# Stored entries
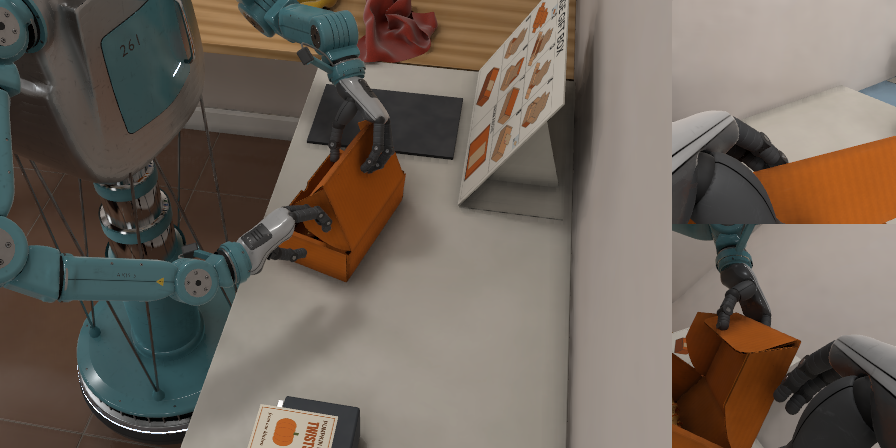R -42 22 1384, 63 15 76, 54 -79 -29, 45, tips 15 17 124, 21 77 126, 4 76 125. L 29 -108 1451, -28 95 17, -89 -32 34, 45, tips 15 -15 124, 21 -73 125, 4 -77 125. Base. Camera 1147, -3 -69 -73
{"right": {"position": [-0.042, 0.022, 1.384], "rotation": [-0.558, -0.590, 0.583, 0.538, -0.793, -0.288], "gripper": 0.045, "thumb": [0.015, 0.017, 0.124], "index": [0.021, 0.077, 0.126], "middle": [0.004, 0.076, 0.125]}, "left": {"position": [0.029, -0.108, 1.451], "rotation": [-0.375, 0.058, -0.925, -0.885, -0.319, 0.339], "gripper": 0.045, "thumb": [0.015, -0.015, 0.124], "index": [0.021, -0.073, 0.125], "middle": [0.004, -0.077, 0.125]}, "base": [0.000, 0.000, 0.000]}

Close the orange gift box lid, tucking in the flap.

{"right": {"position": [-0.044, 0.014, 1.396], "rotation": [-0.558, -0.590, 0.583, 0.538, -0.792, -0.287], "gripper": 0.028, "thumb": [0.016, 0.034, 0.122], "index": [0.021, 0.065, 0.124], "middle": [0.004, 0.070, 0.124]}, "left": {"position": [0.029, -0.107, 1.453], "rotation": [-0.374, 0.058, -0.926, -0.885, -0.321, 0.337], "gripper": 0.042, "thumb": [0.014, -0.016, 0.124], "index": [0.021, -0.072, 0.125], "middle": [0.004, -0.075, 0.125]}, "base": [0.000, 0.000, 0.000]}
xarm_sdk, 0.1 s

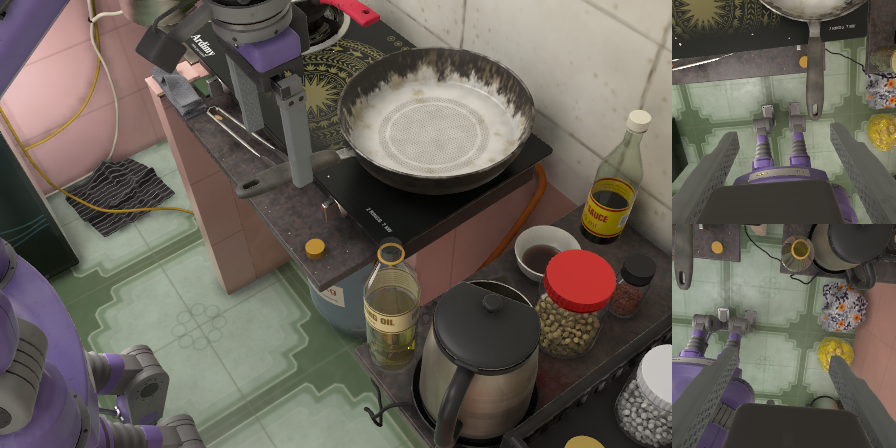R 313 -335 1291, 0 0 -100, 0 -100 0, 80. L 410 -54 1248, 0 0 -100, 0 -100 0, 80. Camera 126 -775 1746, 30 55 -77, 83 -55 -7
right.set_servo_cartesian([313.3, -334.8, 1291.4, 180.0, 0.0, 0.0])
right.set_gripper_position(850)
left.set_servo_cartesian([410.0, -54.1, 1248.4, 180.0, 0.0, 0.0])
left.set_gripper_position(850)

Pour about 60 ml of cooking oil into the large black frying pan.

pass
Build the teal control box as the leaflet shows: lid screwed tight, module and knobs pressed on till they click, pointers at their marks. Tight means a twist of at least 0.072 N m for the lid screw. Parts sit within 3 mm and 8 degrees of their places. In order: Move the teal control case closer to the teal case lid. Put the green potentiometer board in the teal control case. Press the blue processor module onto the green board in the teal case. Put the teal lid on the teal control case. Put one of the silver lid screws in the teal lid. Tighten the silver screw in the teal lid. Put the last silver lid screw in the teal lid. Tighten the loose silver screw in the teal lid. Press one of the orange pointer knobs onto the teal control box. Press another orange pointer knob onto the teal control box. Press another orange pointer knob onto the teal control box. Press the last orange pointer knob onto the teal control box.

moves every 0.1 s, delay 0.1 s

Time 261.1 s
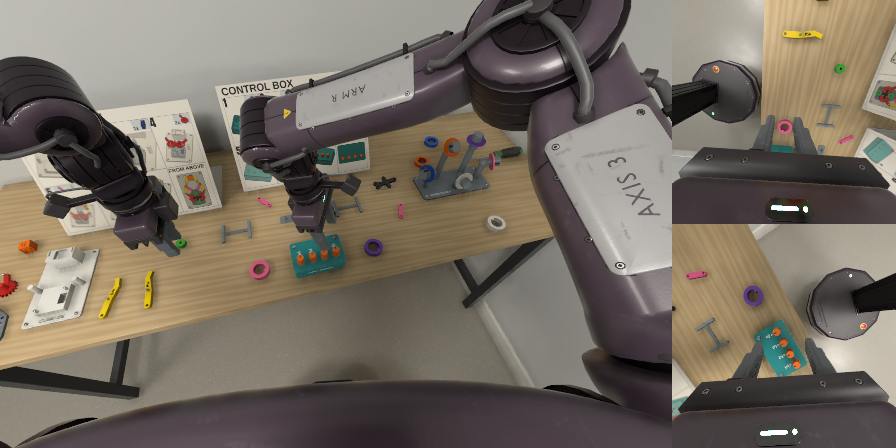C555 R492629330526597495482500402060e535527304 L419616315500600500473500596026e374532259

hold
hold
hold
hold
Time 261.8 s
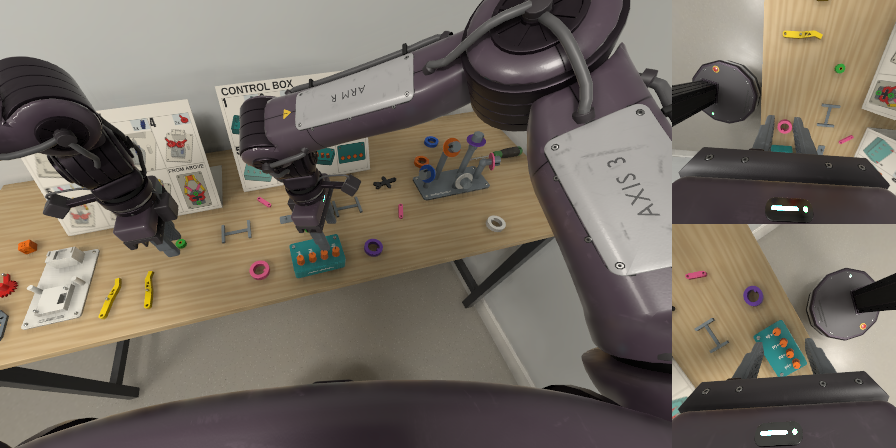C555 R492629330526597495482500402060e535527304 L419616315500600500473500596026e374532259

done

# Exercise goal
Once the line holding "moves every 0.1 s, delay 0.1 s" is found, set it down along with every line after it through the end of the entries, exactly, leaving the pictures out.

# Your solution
moves every 0.1 s, delay 0.1 s

Time 261.1 s
C555 R492629330526597495482500402060e535527304 L419616315500600500473500596026e374532259

hold
hold
hold
hold
Time 261.8 s
C555 R492629330526597495482500402060e535527304 L419616315500600500473500596026e374532259

done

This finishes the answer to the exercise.